Although there are plenty of advantages in using bitcoin, the sheer number of hacking incidents and security threats on the cryptocurrency arena have made it difficult for people to trust the bitcoin ecosystem. The lack of a monetary authority governing the exchanges and implementing regulations has been blamed as the main factor why bitcoin has failed to kick off in the past years.
When bitcoin was created by Satoshi Nakamoto back in 2008, he claimed that this could revolutionize payments in that parties would be able to execute electronic transactions without relying on trust. Bitcoin is not backed in value by assets such as gold nor is it controlled by a central bank. Instead, its primary feature is the blockchain, which is a public ledger of transactions for bitcoin.

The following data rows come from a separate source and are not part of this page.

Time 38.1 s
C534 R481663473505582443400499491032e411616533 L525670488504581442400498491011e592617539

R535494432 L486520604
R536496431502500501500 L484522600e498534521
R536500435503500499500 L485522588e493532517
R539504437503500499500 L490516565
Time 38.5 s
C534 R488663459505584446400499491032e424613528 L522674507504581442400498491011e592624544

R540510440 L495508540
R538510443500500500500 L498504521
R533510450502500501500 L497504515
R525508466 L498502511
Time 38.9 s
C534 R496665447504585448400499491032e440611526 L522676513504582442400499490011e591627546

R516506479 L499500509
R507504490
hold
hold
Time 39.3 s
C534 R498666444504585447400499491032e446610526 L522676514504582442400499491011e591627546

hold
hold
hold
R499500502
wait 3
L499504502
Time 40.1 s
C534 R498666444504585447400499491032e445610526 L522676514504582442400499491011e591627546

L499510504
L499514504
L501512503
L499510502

Revamping the Bitcoin Ecosystem
While the technology in the bitcoin ecosystem has been robust, there is much work to be done in ensuring that cryptocurrencies are stored safely and that consumer protection is paramount. For one, the bitcoin community espouses the creation of a set of common standards and best practices that can be applied to transactions.

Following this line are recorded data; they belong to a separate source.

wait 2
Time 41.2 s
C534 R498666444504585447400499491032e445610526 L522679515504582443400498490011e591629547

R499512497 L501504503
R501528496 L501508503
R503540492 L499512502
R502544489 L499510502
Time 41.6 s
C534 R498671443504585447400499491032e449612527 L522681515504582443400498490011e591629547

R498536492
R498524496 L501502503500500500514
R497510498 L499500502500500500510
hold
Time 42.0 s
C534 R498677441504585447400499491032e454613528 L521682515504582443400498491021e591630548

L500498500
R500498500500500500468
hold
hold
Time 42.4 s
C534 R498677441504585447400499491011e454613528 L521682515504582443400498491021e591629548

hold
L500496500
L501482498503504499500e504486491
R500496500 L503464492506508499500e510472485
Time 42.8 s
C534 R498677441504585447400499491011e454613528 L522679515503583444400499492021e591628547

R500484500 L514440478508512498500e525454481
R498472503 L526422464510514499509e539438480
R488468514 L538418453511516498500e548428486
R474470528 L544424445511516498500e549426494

Apart from that, there is a need for professionals and authorities to oversee developments in the bitcoin ecosystem. Tools and technologies need to be further developed and enhanced to add security features to bitcoin wallets and online transactions. Some suggest that barriers to entry to the bitcoin ecosystem can be developed to ensure that a commitment commensurate with responsibility is made before one has access to the system.
Any advances in bitcoin technology can be geared towards greater transparency and consumer protection than currently exists in the traditional financial system. Bitcoin technology has shown strong promise in online transactions as well as international remittances, and there are several more benefits that the cryptocurrency can offer once the negative aspects are reduced.